Teresa Parker blogs about restaurants, recipes, and the reasons why she's in love with Spain's food and culture.
If Valentine’s Day has caught you by surprise, just say you’re holding off until La Diada de Sant Jordi, April 23 – that’s the day love is celebrated in Catalonia. There’s no pressure to buy uncomfortable undergarments for the occasion either because to prove their love, the Catalans give one another books.
Lady-loves also receive roses on this day. There’s an ancient tale of chivalry here. In it, George appears as a handsome caballero and slays a dragon who was holed up in Montsant demanding the sacrifice of a princess.
In courtly love parlance, the rose represents the dragon’s blood and ordinary guys get to be dragonslayers for a day. The books are a 20th century tradition that began with a commemoration of Cervantes and Shakespeare’s deaths – both supposedly April 23, 1616 – and has evolved into a fantastic city-wide book fair, with stalls lining the Ramblas and squares, marathon Don Quixote readings, and poetry slams.

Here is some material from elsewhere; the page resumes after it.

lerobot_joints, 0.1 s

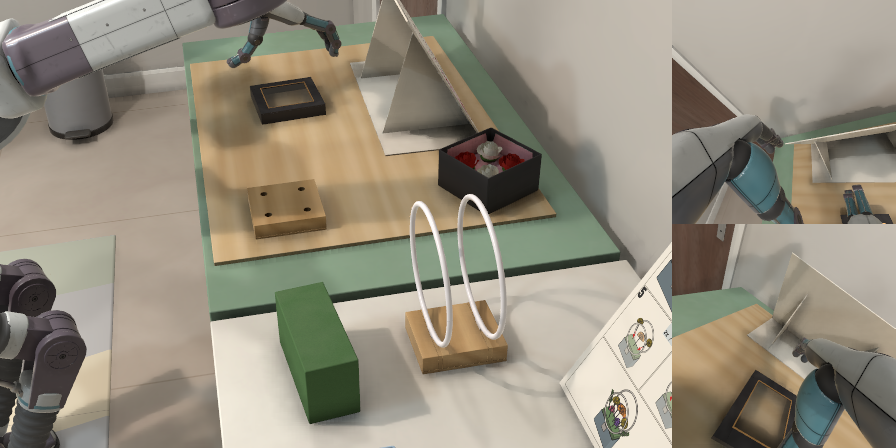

Strangely, I haven’t found a particular food revered on this day, though I hear there's a movement afoot to give an anís-flavored bunyol (basically a doughnut hole) the honor. But still, Sant Jordi is Barcelona’s best spring fever fest, the day everyone cuts out of work to stroll and browse and smooch. There are sardanas at Plaça Sant Jaume in the evening, and the Palau de la Generalitat is open to the public all day.